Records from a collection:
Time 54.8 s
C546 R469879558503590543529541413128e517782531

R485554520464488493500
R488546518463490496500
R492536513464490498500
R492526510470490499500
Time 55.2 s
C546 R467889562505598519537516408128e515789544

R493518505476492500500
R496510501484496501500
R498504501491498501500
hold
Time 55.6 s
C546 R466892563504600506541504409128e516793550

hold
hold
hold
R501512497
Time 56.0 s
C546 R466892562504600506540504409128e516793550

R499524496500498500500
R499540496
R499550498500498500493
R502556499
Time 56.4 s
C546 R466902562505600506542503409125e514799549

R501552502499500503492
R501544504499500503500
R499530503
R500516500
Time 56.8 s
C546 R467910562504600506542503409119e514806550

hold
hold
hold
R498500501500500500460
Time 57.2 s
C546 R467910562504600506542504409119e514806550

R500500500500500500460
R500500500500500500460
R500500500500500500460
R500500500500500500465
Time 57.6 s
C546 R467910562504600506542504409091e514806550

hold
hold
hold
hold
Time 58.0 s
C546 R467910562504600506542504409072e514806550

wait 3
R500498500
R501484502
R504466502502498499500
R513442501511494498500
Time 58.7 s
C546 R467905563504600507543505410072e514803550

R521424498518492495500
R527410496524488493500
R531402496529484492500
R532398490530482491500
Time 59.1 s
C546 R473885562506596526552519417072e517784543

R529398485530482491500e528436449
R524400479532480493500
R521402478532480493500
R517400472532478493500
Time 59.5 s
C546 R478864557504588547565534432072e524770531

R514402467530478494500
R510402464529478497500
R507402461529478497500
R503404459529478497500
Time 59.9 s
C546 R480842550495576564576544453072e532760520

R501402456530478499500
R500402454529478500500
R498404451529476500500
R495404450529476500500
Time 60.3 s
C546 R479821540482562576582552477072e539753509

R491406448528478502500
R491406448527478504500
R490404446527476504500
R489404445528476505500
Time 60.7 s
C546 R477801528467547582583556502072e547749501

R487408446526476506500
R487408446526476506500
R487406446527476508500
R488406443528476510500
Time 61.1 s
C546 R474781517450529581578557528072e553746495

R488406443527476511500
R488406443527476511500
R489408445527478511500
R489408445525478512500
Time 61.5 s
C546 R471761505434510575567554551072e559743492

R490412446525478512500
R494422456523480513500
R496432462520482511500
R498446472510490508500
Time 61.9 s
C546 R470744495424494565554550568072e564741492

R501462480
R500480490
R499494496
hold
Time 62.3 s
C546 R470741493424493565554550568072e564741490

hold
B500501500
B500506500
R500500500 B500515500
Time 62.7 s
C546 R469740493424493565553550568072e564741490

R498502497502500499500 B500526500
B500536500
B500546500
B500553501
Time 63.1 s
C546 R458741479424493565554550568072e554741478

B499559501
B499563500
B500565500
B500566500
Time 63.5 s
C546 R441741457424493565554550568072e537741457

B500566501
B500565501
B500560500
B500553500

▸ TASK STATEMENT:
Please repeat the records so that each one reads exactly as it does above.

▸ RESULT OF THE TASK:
Time 54.8 s
C546 R469879558503590543529541413128e517782531

R485554520464488493500
R488546518463490496500
R492536513464490498500
R492526510470490499500
Time 55.2 s
C546 R467889562505598519537516408128e515789544

R493518505476492500500
R496510501484496501500
R498504501491498501500
hold
Time 55.6 s
C546 R466892563504600506541504409128e516793550

hold
hold
hold
R501512497
Time 56.0 s
C546 R466892562504600506540504409128e516793550

R499524496500498500500
R499540496
R499550498500498500493
R502556499
Time 56.4 s
C546 R466902562505600506542503409125e514799549

R501552502499500503492
R501544504499500503500
R499530503
R500516500
Time 56.8 s
C546 R467910562504600506542503409119e514806550

hold
hold
hold
R498500501500500500460
Time 57.2 s
C546 R467910562504600506542504409119e514806550

R500500500500500500460
R500500500500500500460
R500500500500500500460
R500500500500500500465
Time 57.6 s
C546 R467910562504600506542504409091e514806550

hold
hold
hold
hold
Time 58.0 s
C546 R467910562504600506542504409072e514806550

wait 3
R500498500
R501484502
R504466502502498499500
R513442501511494498500
Time 58.7 s
C546 R467905563504600507543505410072e514803550

R521424498518492495500
R527410496524488493500
R531402496529484492500
R532398490530482491500
Time 59.1 s
C546 R473885562506596526552519417072e517784543

R529398485530482491500e528436449
R524400479532480493500
R521402478532480493500
R517400472532478493500
Time 59.5 s
C546 R478864557504588547565534432072e524770531

R514402467530478494500
R510402464529478497500
R507402461529478497500
R503404459529478497500
Time 59.9 s
C546 R480842550495576564576544453072e532760520

R501402456530478499500
R500402454529478500500
R498404451529476500500
R495404450529476500500
Time 60.3 s
C546 R479821540482562576582552477072e539753509

R491406448528478502500
R491406448527478504500
R490404446527476504500
R489404445528476505500
Time 60.7 s
C546 R477801528467547582583556502072e547749501

R487408446526476506500
R487408446526476506500
R487406446527476508500
R488406443528476510500
Time 61.1 s
C546 R474781517450529581578557528072e553746495

R488406443527476511500
R488406443527476511500
R489408445527478511500
R489408445525478512500
Time 61.5 s
C546 R471761505434510575567554551072e559743492

R490412446525478512500
R494422456523480513500
R496432462520482511500
R498446472510490508500
Time 61.9 s
C546 R470744495424494565554550568072e564741492

R501462480
R500480490
R499494496
hold
Time 62.3 s
C546 R470741493424493565554550568072e564741490

hold
B500501500
B500506500
R500500500 B500515500
Time 62.7 s
C546 R469740493424493565553550568072e564741490

R498502497502500499500 B500526500
B500536500
B500546500
B500553501
Time 63.1 s
C546 R458741479424493565554550568072e554741478

B499559501
B499563500
B500565500
B500566500
Time 63.5 s
C546 R441741457424493565554550568072e537741457

B500566501
B500565501
B500560500
B500553500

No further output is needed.